Estoques americanos de petróleo em queda De acordo com os dados divulgados pelo DOE, os estoques de petróleo nos EUA caíram 2 milhões de barris ao longo da semana – volume maior do que o esperado pelo mercado, mas abaixo do reportado pelo API no dia anterior (-4,5 milhões de barris). A redução foi influenciada principalmente por uma produção menor (-0,7%) e a manutenção dos repasses das reservas comerciais para as SPR. Vale destacar, também, que a demanda pela commodity se manteve firme, com o fator de utilização das refinarias avançando 0,4 p.p. no período. Os estoques de diesel também operaram com queda, de 1,1 milhão de m³, seguindo caminho contrário ao apontado pelo API, em meio a um avanço significativo das exportações, de 380 kbpd (+37,1%). Já para a gasolina, as reservas se mantiveram estáveis (+188 kbpd), influenciada tanto pelo aumento das importações (+31,7%), como também por uma redução da demanda doméstica (-4,2%).
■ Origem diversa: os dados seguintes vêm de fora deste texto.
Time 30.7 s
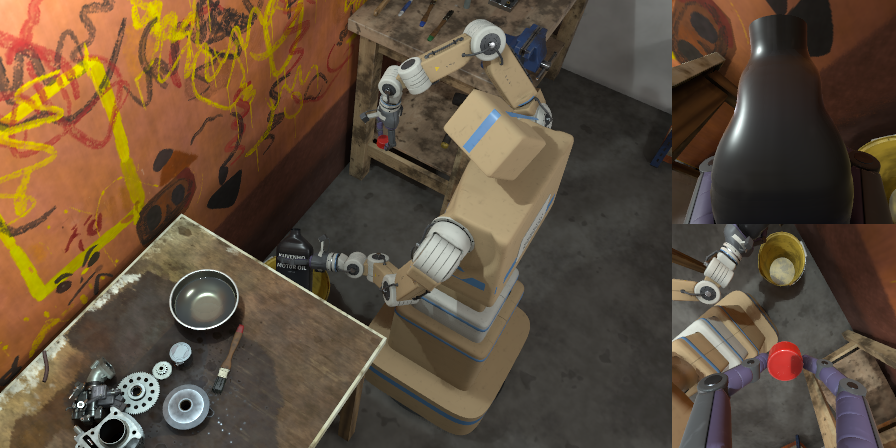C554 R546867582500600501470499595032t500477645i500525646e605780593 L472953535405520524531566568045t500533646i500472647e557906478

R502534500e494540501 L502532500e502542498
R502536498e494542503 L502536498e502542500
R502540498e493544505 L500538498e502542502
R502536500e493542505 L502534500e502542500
Importações de diesel seguem aquecidas De acordo com os dados divulgados pelo MDIC, as importações de diesel A totalizaram 1,48 milhão de m³ em abril, marcando alta de 23% frente ao observado no mesmo período do ano passado. O volume internalizado no mês foi o maior em 2025, refletindo tanto a demanda aquecida por diesel no mercado doméstico quanto uma janela aberta para internalização do combustível – com este último fator ocorrendo mesmo em meio aos reajustes negativos dos preços de venda promovidos pela Petrobras, com a queda contínua das cotações do petróleo e uma valorização do real garantindo a manutenção dessa busca pelo produto importado. No agregado anual, as importações de diesel A totalizaram 5,14 milhões de m³, apresentando um aumento de 17,2% frente ao observado em 2024, com a Rússia representando 63% desse volume (3,27 mi de m³), seguida por EUA (1,13 mi de m³), Arábia Saudita (251 mil m³), Índia (241 mil m³) e outros fornecedores menores.
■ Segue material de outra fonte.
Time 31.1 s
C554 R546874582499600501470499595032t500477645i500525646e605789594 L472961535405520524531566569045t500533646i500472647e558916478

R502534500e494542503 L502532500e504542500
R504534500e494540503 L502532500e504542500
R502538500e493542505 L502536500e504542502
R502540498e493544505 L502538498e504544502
Em contrapartida, as importações de gasolina A seguiram bem fragilizadas, totalizando 120 mil m³, volume 6% inferior ao observado em abril/24. Apesar da janela aberta para internalização ao longo de todo mês, o crescimento acelerado da produção doméstica do combustível pelas refinarias brasileiras – de +5,2% no agregado anual – garantiu uma menor exposição ao mercado internacional, mantendo volumes importados menos significativos. No agregado anual, o indicador alcançou 763,5 mil m³, marcando queda de 25% frente ao observado em 2024, mesmo em um cenário de crescimento do consumo no mercado interno ao longo do primeiro trimestre do ano. Dentre os principais fornecedores, destacam-se a Rússia (278 mil m³), Países Baixos (193 mil m³) e Bahamas (190 mil ³).
Gás Natural
- Os preços do gás natural nos EUA fecharam a sessão de ontem em alta, com o contrato mais ativo do Henry Hub operando em USD 3,621/MMBTU. No Brasil, considerando o contrato da Petrobras 2024/25, os preços do gás natural operaram com uma baixa de -1,63% na sessão passado, alcançando USD 7,37919/MMBTU.
- No mercado de gás natural, o contrato mais ativo do Henry Hub amanheceu com alta de 0,66%, alcançando USD 3,645 MMBTU, ao passo que os preços do gás natural do Brasil - considerando Petrobras 24/25 - operam em alta de 1,46%, próximos a USD 7,379 MMBTU.
TABELA DE COTAÇÕES (FECHAMENTO DA ÚLTIMA SESSÃO)

Fonte: NYMEX, ICE, S&P, StoneX.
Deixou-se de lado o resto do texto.